Login with refresh_token not possible
Closed this issue ยท 8 comments
Script:
from tgtg import TgtgClient
client = TgtgClient(email="<your_email>", timeout=30)
client.login()
access_token = client.access_token
refresh_token = client.refresh_token
user_id = client.user_id
client = TgtgClient(access_token=access_token, refresh_token=refresh_token, user_id=user_id)
client.login()
Result of the last client.login() call:
Traceback (most recent call last):
File "script.py", line 10, in <module>
client.login()
File "/home/me/.local/lib/python3.8/site-packages/tgtg/__init__.py", line 112, in login
self._refresh_token()
File "/home/me/.local/lib/python3.8/site-packages/tgtg/__init__.py", line 98, in _refresh_token
raise TgtgAPIError(response.status_code, response.content)
tgtg.exceptions.TgtgAPIError: (404, b'{"timestamp":1637700413860,"status":404,"error":"Not Found","path":"/api/auth/v1/token/refresh"}')
The endpoint is still used in current master:
Line 17 in 31eb360
Please check the new release 0.8.0
Already running it since yesterday, it works fine, I've been kicked out after about 20 hours with the following exception:
(403, b'<html><head><title>apptoogoodtogo.com</title><style>#cmsg{animation: A 1.5s;}@keyframes A{0%{opacity:0;}99%{opacity:0;}100%{opacity:1;}}</style></head><body style="margin:0"><p id="cmsg">Please enable JS and disable any ad blocker</p><script>var dd={\'cid\':\'remo-wew==\',\'hsh\':\'removed\',\'t\':\'fe\',\'r\':\'b\',\'s\':removed,\'host\':\'geo.captcha-delivery.com\'}</script><script src="https://ct.captcha-delivery.com/c.js"></script></body></html>\n')
but this is a new issue and might not be (easily) solvable. Feel free to close this ticket when no solution is expected.
My script was pulling the API about every 90 seconds.
It seems I spoke too soon. Login with email alone isn't possible any longer, the same exception as quoted above is thrown.
Edit: The Android app is still working even with the same email at the same IP address. No captcha shown not needed.
The problem is with Header that this script sends. You can replicate this issue using Postman.
Basically - Python's Requests library adds Accept to it's headers when sending a request. This will result in getting the 403 error and captcha in response. If you do not send the Accept in header - the request will succeed.

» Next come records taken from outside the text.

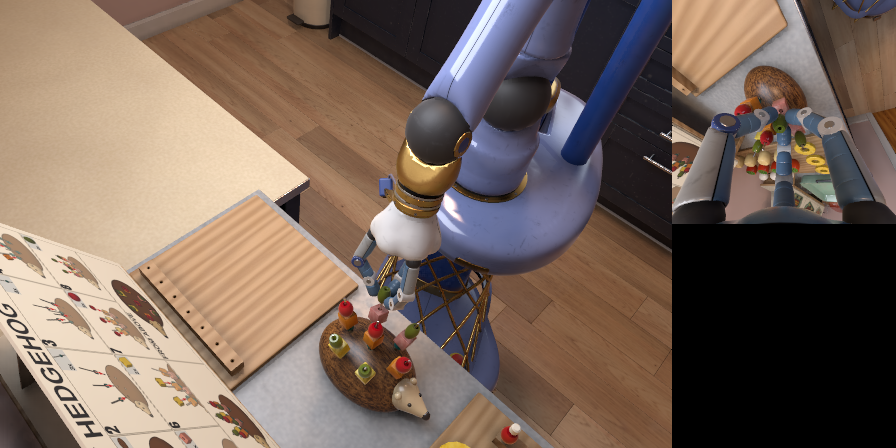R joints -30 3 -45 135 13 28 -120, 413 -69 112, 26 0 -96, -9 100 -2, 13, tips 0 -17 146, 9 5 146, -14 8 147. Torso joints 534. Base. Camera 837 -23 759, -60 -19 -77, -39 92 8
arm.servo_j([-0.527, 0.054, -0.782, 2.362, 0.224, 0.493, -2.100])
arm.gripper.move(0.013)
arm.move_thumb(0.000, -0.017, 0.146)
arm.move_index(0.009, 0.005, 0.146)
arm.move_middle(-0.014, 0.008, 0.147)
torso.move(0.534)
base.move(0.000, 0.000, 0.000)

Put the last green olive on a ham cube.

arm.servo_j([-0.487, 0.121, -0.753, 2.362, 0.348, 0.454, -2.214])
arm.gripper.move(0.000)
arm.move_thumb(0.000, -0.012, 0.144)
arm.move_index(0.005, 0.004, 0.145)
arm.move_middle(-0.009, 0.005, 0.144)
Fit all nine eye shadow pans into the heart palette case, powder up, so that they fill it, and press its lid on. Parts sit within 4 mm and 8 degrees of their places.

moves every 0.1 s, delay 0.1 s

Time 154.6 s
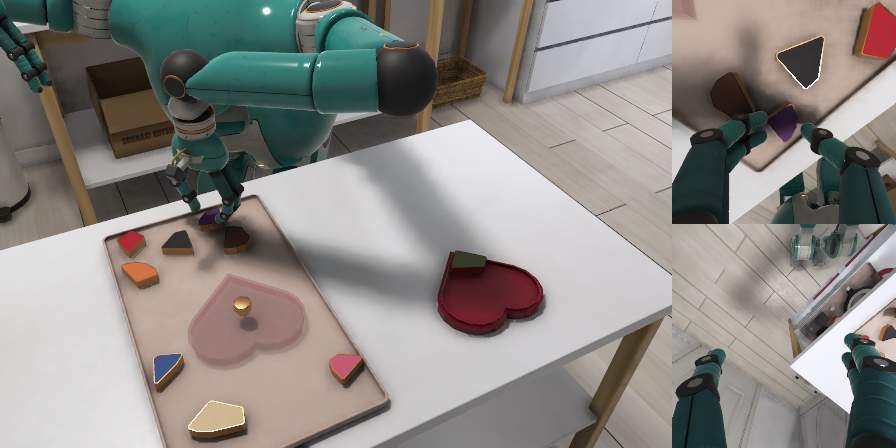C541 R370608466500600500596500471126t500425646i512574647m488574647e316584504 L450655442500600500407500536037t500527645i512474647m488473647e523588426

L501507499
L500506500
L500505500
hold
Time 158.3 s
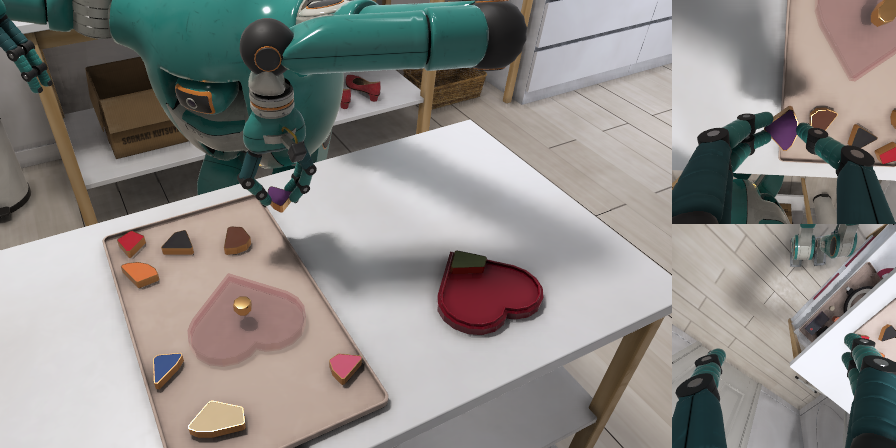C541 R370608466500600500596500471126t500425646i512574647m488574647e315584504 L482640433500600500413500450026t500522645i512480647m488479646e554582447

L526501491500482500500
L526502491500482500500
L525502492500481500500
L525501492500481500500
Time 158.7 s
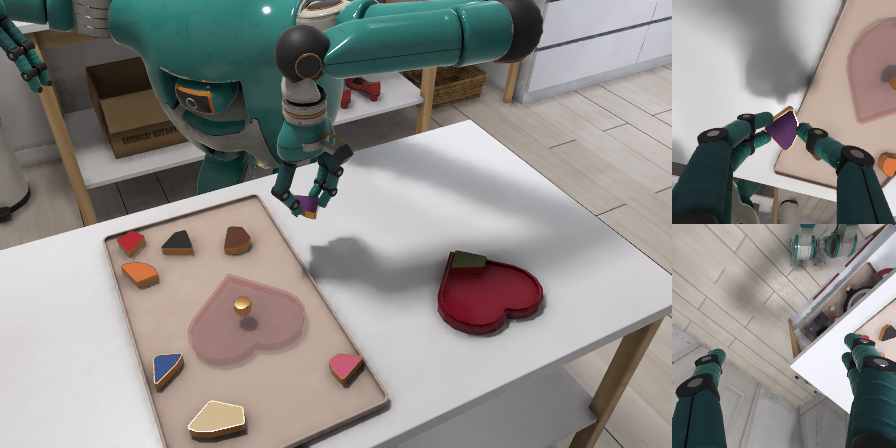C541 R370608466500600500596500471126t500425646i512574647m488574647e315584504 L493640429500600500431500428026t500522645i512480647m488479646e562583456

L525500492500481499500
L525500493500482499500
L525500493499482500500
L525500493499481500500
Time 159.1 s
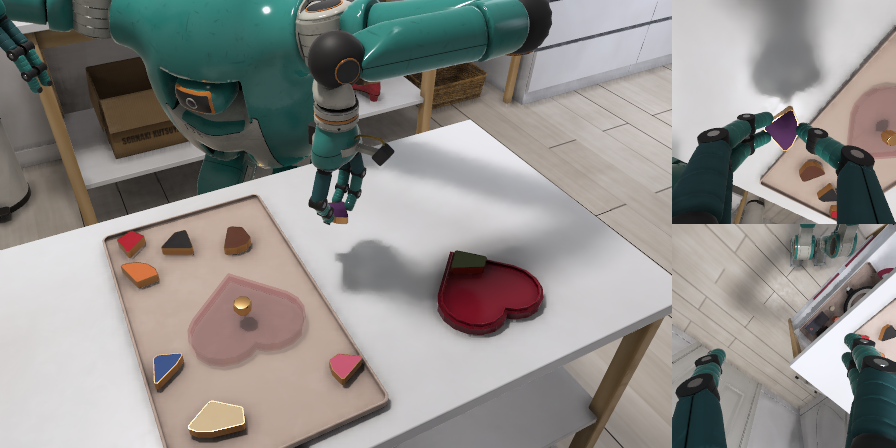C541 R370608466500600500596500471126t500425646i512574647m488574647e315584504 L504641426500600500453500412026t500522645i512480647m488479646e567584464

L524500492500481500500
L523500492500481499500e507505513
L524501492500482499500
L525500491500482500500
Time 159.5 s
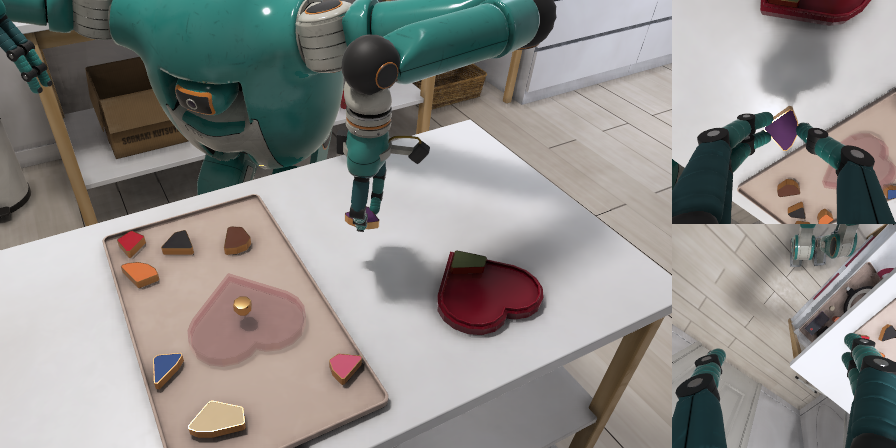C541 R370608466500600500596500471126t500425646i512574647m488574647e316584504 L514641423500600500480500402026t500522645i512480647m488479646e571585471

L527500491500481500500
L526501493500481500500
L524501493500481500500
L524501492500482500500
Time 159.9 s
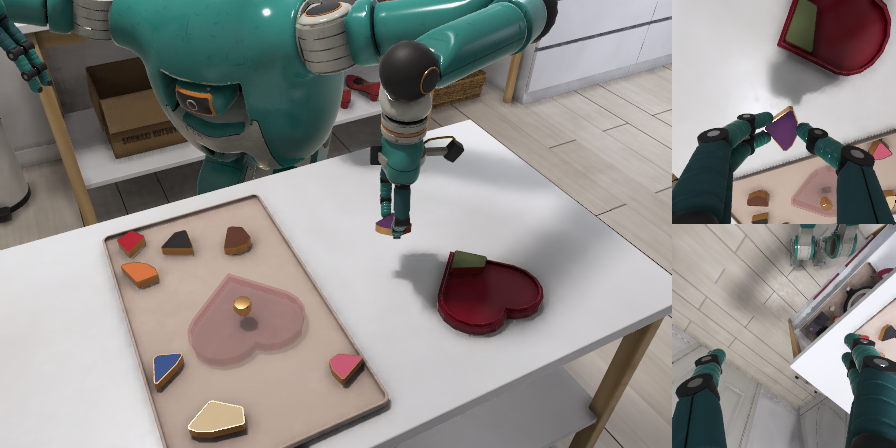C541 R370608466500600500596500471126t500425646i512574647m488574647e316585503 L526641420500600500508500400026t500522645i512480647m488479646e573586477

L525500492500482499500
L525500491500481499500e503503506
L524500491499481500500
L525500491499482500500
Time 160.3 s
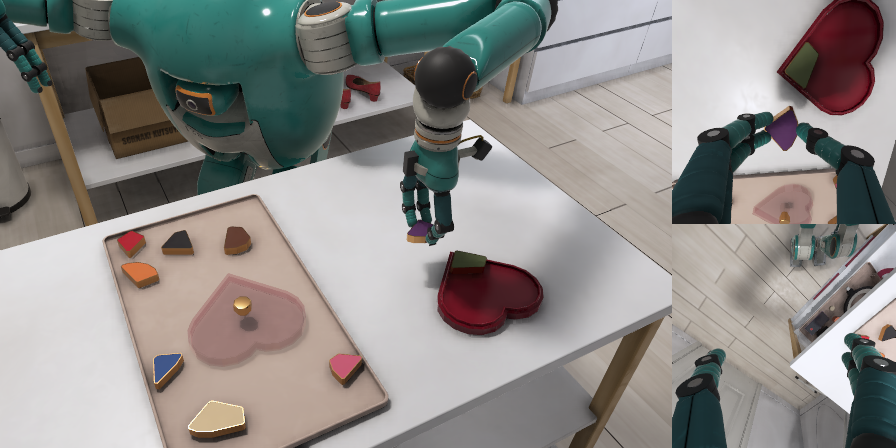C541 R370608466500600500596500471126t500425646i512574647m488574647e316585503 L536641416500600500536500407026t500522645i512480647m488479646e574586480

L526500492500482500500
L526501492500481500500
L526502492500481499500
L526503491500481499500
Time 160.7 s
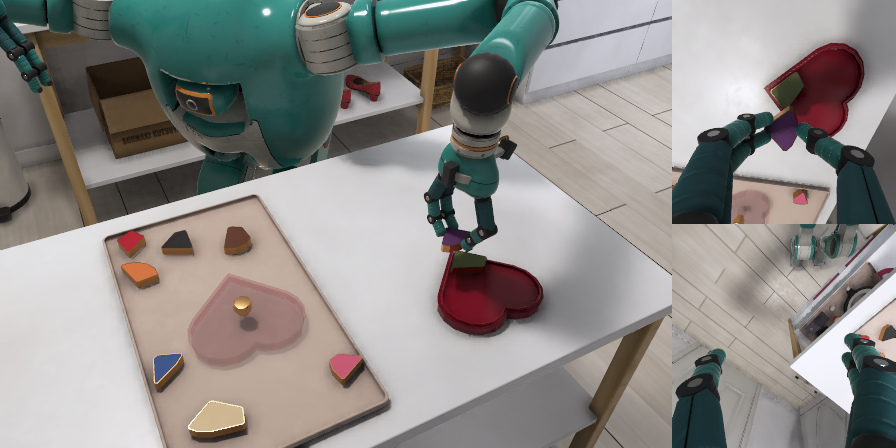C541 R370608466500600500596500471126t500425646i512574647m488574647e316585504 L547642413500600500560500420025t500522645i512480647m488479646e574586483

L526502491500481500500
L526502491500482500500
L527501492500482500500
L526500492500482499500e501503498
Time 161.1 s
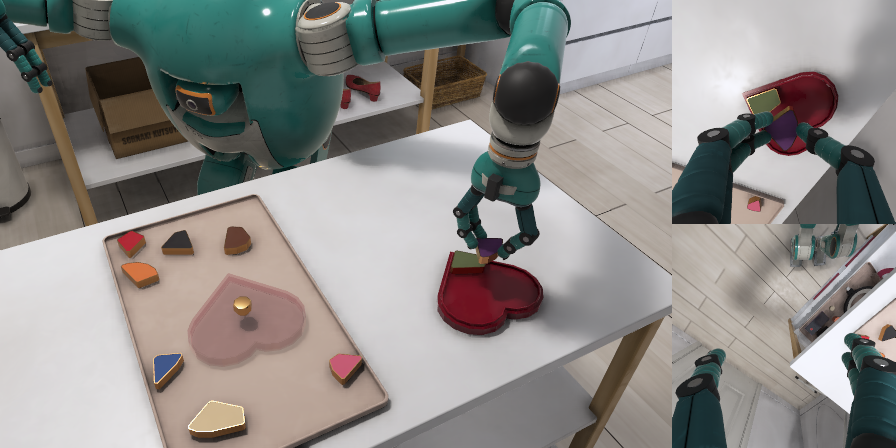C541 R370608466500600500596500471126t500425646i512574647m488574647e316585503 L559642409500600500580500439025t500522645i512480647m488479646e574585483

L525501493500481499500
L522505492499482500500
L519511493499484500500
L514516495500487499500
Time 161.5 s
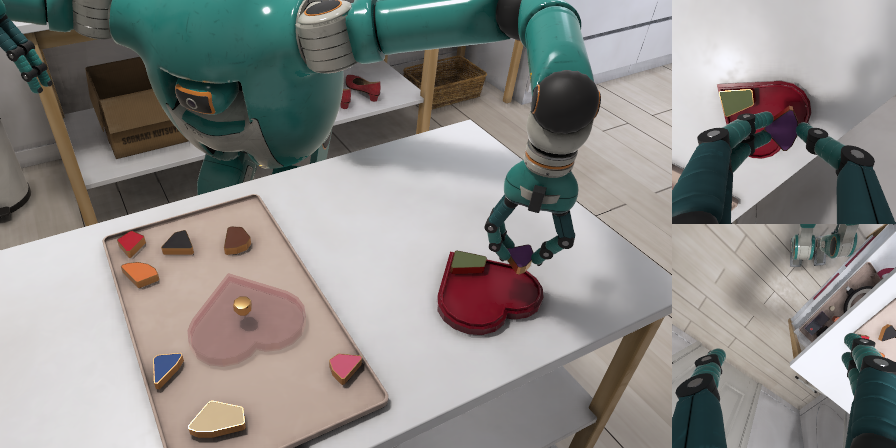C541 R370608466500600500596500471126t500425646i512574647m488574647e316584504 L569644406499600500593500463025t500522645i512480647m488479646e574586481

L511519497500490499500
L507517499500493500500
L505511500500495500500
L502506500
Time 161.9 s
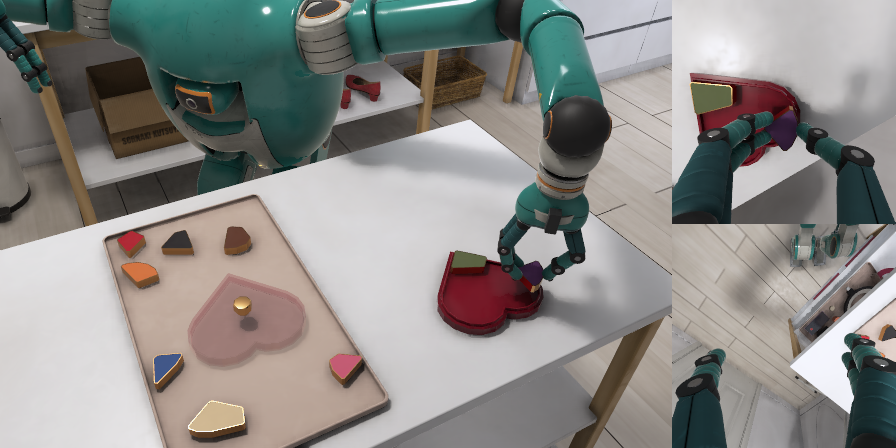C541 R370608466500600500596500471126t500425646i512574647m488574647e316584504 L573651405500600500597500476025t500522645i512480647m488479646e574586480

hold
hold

If you send the request via Postman with Accept header - you will get an error, but you will also get a Cookie header now. Once you have that Cookie header - you can send requests with Accept in header and it will go through properly as well.
I have no time to fix it in actual Python code, as it's not my primary language that I code in, but I hope this information will steer someone onto the right tracks.
If you want to temporarily fix the issue - you can add Cookie header to headers in the Python script with the cookie generated from Postman - the script works again now - for now.
If you want dirty quick fix then you just force Accept as empty in https://github.com/ahivert/tgtg-python/blob/master/tgtg/__init__.py#L71
No, this is not proper way of fixing that, but seems to be working.
def _headers(self):
headers = {
"user-agent": self.user_agent,
"accept-language": self.language,
"Accept": "",
"Accept-Encoding": "gzip",
}
@RobbedColek Thanks for your analysis, it's spot on. The proper Python/requests fix for omitting the Accept header should be using a session for which we can hard-code the headers better. I will open a pull request for this.